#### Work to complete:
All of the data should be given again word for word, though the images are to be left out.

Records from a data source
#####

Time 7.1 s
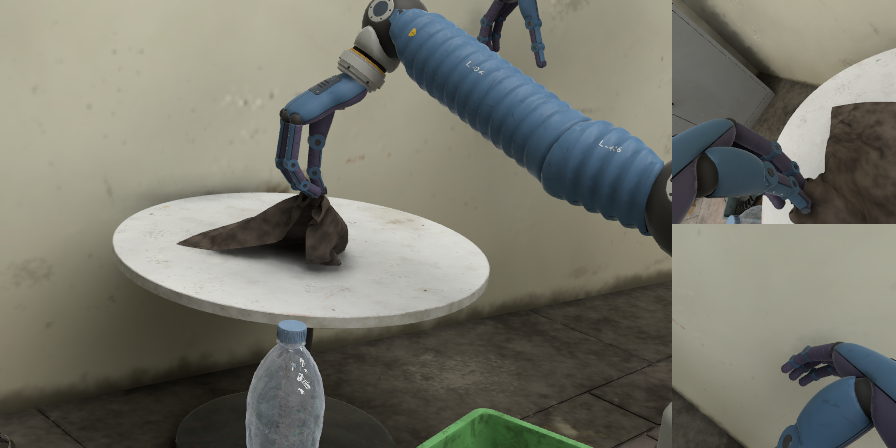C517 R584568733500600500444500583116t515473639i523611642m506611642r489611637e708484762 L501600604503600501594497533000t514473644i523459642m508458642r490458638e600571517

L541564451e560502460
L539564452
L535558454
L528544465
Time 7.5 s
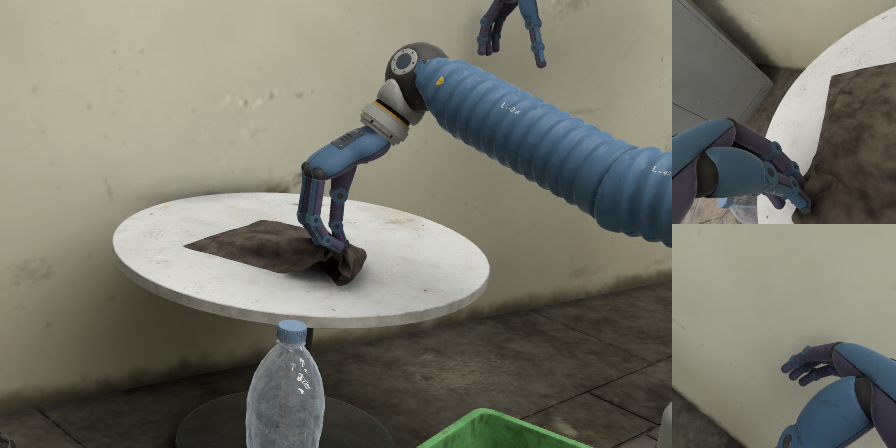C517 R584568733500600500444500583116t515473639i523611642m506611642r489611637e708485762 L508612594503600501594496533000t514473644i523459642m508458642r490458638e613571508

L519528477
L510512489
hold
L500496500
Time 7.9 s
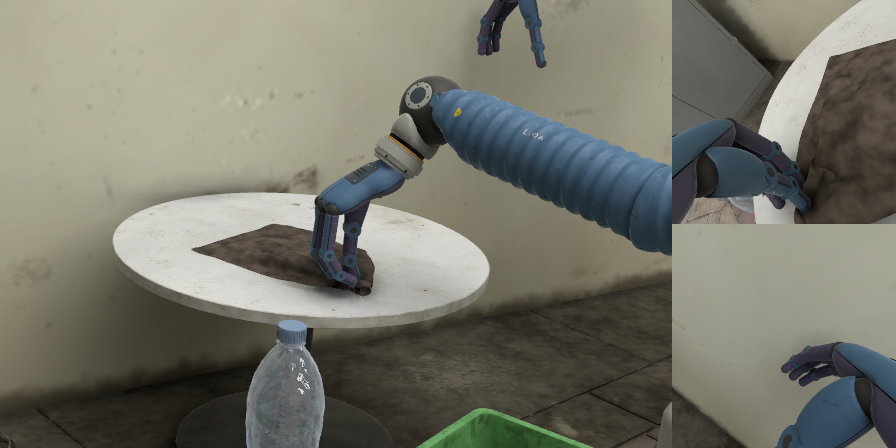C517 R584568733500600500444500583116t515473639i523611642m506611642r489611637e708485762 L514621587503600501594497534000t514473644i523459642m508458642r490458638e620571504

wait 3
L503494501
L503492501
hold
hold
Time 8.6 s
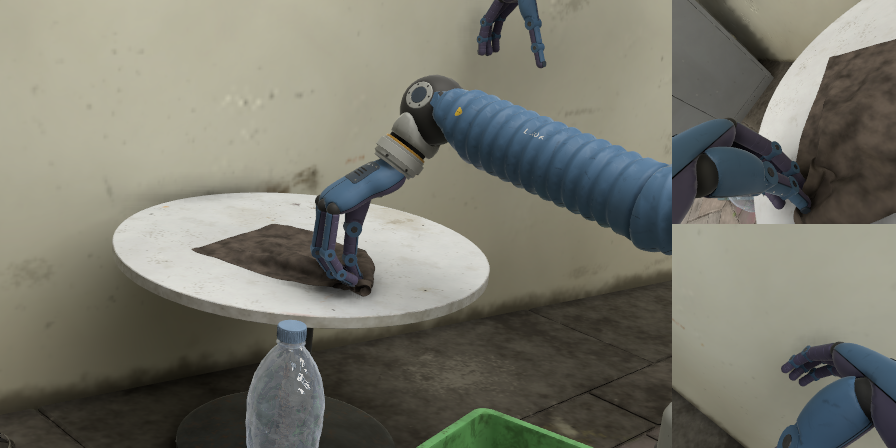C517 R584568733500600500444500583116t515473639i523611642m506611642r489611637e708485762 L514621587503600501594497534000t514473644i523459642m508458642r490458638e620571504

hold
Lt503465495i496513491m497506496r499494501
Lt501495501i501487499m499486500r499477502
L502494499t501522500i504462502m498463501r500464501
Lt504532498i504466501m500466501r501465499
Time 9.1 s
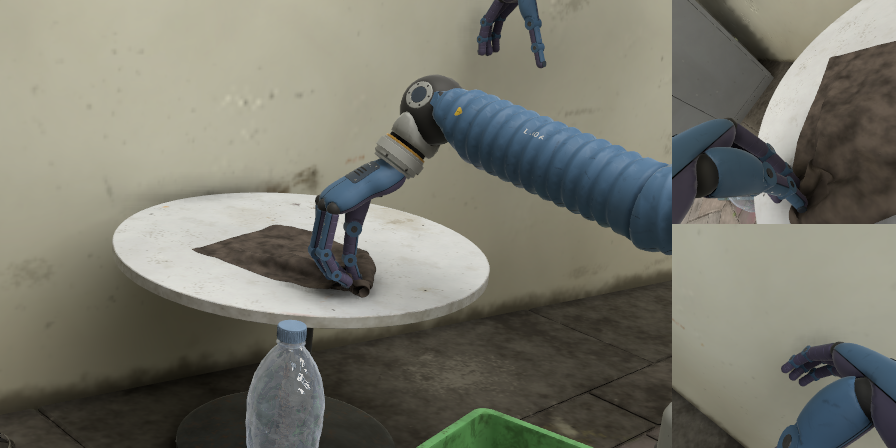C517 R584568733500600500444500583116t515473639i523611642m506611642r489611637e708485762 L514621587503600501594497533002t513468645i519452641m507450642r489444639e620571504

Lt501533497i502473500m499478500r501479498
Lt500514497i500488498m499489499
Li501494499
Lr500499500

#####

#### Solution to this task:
Time 7.1 s
C517 R584568733500600500444500583116t515473639i523611642m506611642r489611637e708484762 L501600604503600501594497533000t514473644i523459642m508458642r490458638e600571517

L541564451e560502460
L539564452
L535558454
L528544465
Time 7.5 s
C517 R584568733500600500444500583116t515473639i523611642m506611642r489611637e708485762 L508612594503600501594496533000t514473644i523459642m508458642r490458638e613571508

L519528477
L510512489
hold
L500496500
Time 7.9 s
C517 R584568733500600500444500583116t515473639i523611642m506611642r489611637e708485762 L514621587503600501594497534000t514473644i523459642m508458642r490458638e620571504

wait 3
L503494501
L503492501
hold
hold
Time 8.6 s
C517 R584568733500600500444500583116t515473639i523611642m506611642r489611637e708485762 L514621587503600501594497534000t514473644i523459642m508458642r490458638e620571504

hold
Lt503465495i496513491m497506496r499494501
Lt501495501i501487499m499486500r499477502
L502494499t501522500i504462502m498463501r500464501
Lt504532498i504466501m500466501r501465499
Time 9.1 s
C517 R584568733500600500444500583116t515473639i523611642m506611642r489611637e708485762 L514621587503600501594497533002t513468645i519452641m507450642r489444639e620571504

Lt501533497i502473500m499478500r501479498
Lt500514497i500488498m499489499
Li501494499
Lr500499500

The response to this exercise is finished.